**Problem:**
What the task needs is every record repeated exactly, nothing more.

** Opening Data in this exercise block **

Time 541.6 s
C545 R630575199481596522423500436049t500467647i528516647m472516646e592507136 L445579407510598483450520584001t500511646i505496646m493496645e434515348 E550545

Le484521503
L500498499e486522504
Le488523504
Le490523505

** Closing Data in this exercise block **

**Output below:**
Time 541.6 s
C545 R630575199481596522423500436049t500467647i528516647m472516646e592507136 L445579407510598483450520584001t500511646i505496646m493496645e434515348 E550545

Le484521503
L500498499e486522504
Le488523504
Le490523505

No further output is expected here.